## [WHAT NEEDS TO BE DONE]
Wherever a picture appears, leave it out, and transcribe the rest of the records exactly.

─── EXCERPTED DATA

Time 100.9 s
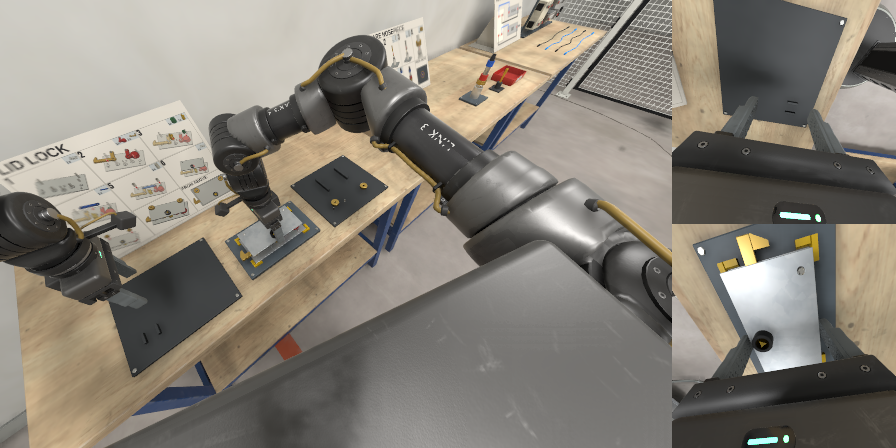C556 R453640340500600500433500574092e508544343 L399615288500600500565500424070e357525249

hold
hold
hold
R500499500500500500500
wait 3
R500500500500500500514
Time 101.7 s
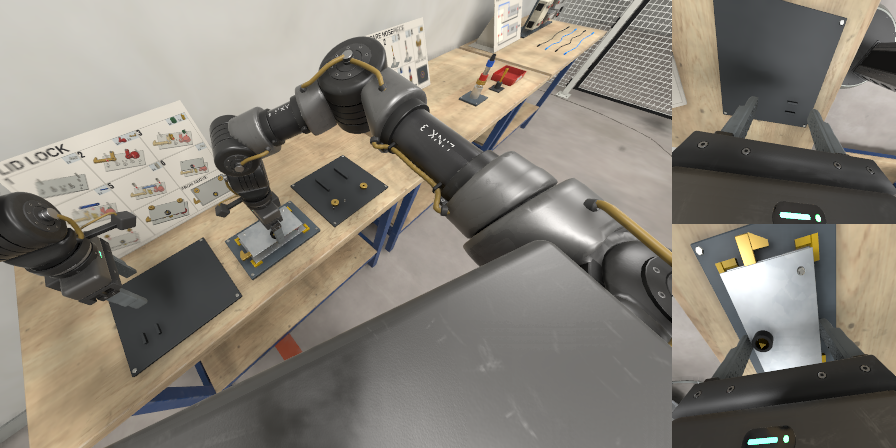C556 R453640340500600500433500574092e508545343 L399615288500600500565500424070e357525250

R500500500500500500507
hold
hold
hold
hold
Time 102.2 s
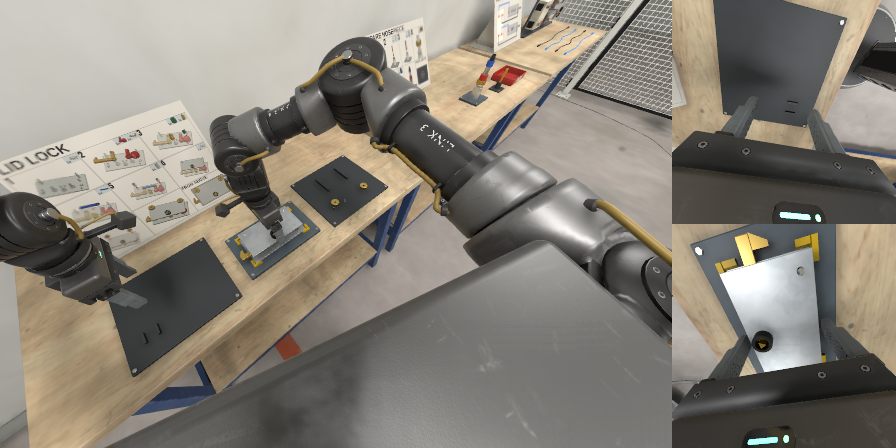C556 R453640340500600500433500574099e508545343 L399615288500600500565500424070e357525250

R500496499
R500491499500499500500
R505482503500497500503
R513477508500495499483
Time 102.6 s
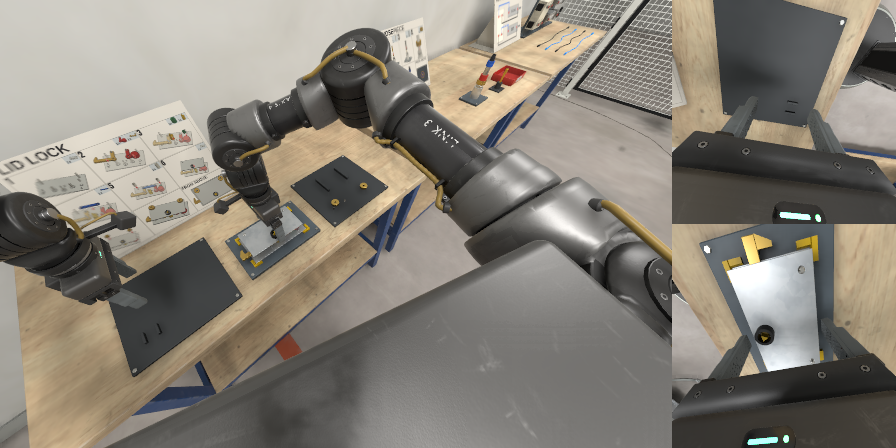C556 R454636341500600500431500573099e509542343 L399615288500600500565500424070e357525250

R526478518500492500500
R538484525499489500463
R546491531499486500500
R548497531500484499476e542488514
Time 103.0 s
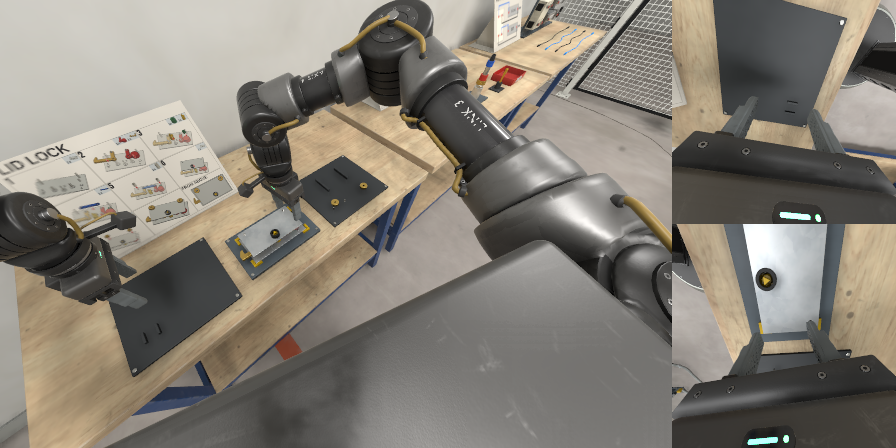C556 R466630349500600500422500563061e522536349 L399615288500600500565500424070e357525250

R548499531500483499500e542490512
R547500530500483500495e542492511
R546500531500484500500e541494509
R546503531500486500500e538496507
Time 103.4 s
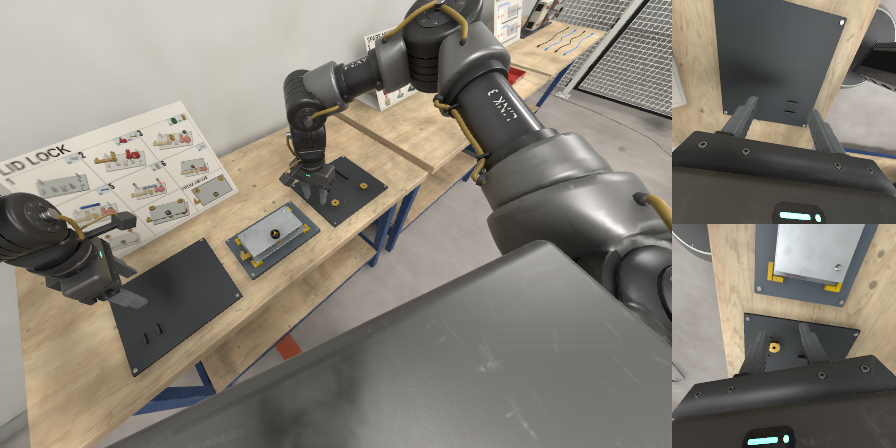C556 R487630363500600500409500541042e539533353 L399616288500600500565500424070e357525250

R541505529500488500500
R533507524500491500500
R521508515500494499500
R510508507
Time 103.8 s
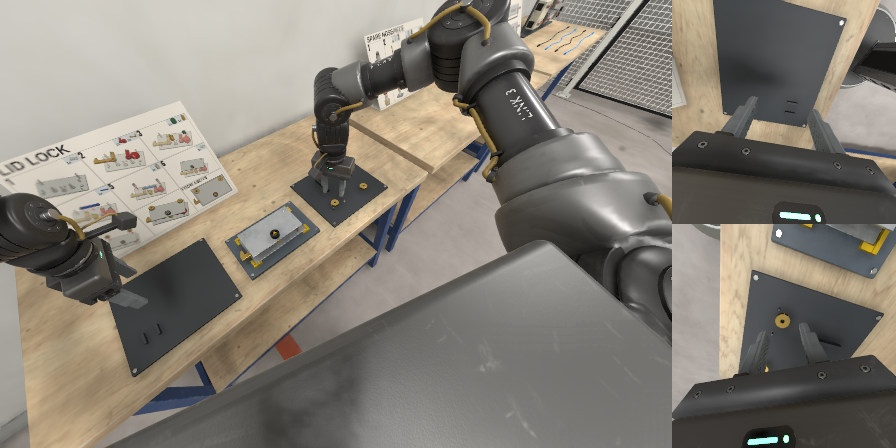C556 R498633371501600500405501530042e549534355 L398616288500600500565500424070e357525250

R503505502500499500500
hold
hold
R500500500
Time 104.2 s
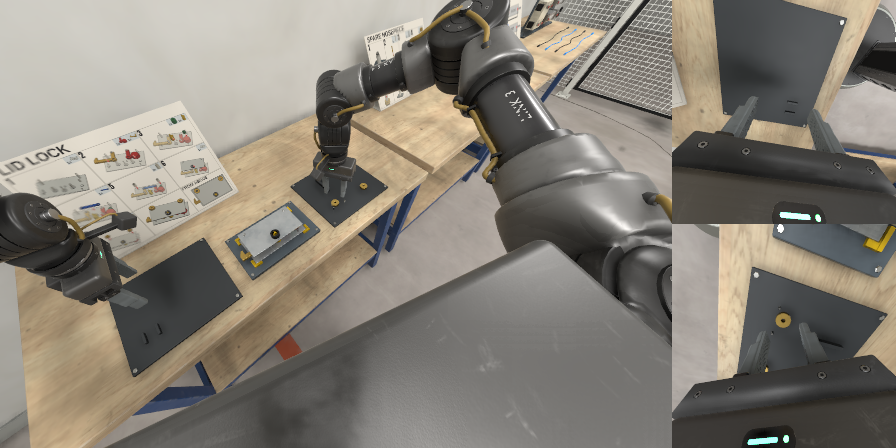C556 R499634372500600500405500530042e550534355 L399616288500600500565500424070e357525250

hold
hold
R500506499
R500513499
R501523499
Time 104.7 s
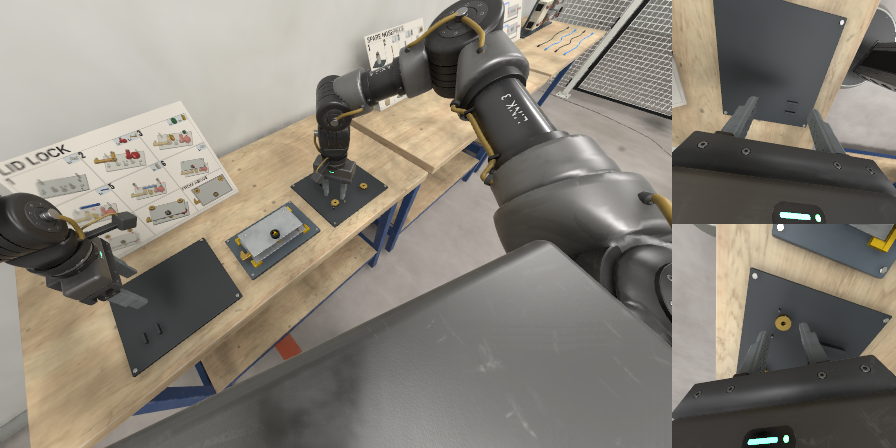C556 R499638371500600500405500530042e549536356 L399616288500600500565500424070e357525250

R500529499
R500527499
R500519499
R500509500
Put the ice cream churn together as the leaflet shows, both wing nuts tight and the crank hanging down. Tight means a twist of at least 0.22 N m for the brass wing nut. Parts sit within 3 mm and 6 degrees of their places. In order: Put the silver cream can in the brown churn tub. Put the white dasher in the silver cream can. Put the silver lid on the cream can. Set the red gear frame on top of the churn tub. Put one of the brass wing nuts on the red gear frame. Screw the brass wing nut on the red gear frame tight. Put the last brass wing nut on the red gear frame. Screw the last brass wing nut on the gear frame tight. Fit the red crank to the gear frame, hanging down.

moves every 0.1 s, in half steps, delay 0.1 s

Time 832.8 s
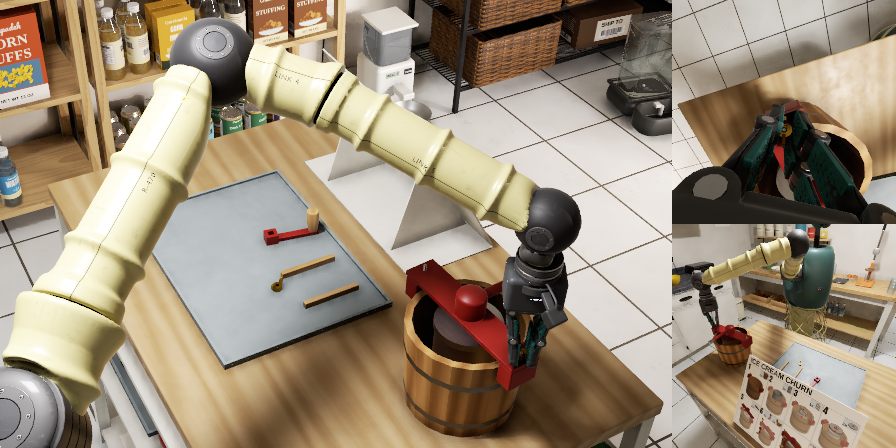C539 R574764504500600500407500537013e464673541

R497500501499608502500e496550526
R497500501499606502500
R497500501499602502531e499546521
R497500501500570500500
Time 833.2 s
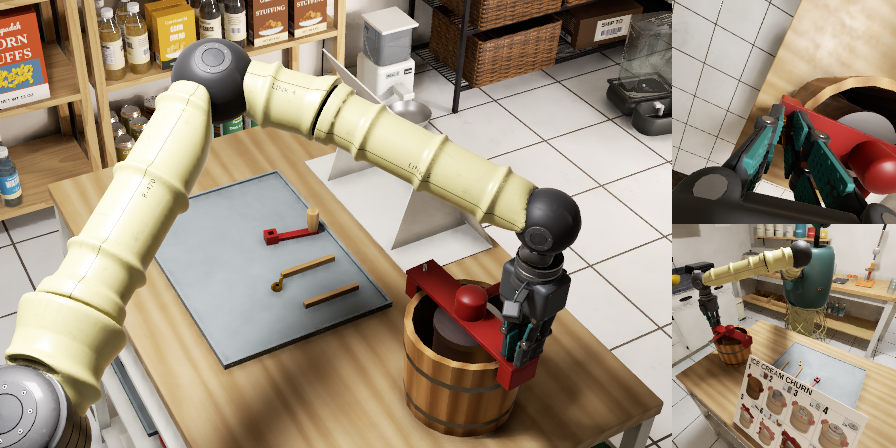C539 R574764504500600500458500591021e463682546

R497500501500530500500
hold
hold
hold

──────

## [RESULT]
Time 100.9 s
C556 R453640340500600500433500574092e508544343 L399615288500600500565500424070e357525249

hold
hold
hold
R500499500500500500500
wait 3
R500500500500500500514
Time 101.7 s
C556 R453640340500600500433500574092e508545343 L399615288500600500565500424070e357525250

R500500500500500500507
hold
hold
hold
hold
Time 102.2 s
C556 R453640340500600500433500574099e508545343 L399615288500600500565500424070e357525250

R500496499
R500491499500499500500
R505482503500497500503
R513477508500495499483
Time 102.6 s
C556 R454636341500600500431500573099e509542343 L399615288500600500565500424070e357525250

R526478518500492500500
R538484525499489500463
R546491531499486500500
R548497531500484499476e542488514
Time 103.0 s
C556 R466630349500600500422500563061e522536349 L399615288500600500565500424070e357525250

R548499531500483499500e542490512
R547500530500483500495e542492511
R546500531500484500500e541494509
R546503531500486500500e538496507
Time 103.4 s
C556 R487630363500600500409500541042e539533353 L399616288500600500565500424070e357525250

R541505529500488500500
R533507524500491500500
R521508515500494499500
R510508507
Time 103.8 s
C556 R498633371501600500405501530042e549534355 L398616288500600500565500424070e357525250

R503505502500499500500
hold
hold
R500500500
Time 104.2 s
C556 R499634372500600500405500530042e550534355 L399616288500600500565500424070e357525250

hold
hold
R500506499
R500513499
R501523499
Time 104.7 s
C556 R499638371500600500405500530042e549536356 L399616288500600500565500424070e357525250

R500529499
R500527499
R500519499
R500509500
Put the ice cream churn together as the leaflet shows, both wing nuts tight and the crank hanging down. Tight means a twist of at least 0.22 N m for the brass wing nut. Parts sit within 3 mm and 6 degrees of their places. In order: Put the silver cream can in the brown churn tub. Put the white dasher in the silver cream can. Put the silver lid on the cream can. Set the red gear frame on top of the churn tub. Put one of the brass wing nuts on the red gear frame. Screw the brass wing nut on the red gear frame tight. Put the last brass wing nut on the red gear frame. Screw the last brass wing nut on the gear frame tight. Fit the red crank to the gear frame, hanging down.

moves every 0.1 s, in half steps, delay 0.1 s

Time 832.8 s
C539 R574764504500600500407500537013e464673541

R497500501499608502500e496550526
R497500501499606502500
R497500501499602502531e499546521
R497500501500570500500
Time 833.2 s
C539 R574764504500600500458500591021e463682546

R497500501500530500500
hold
hold
hold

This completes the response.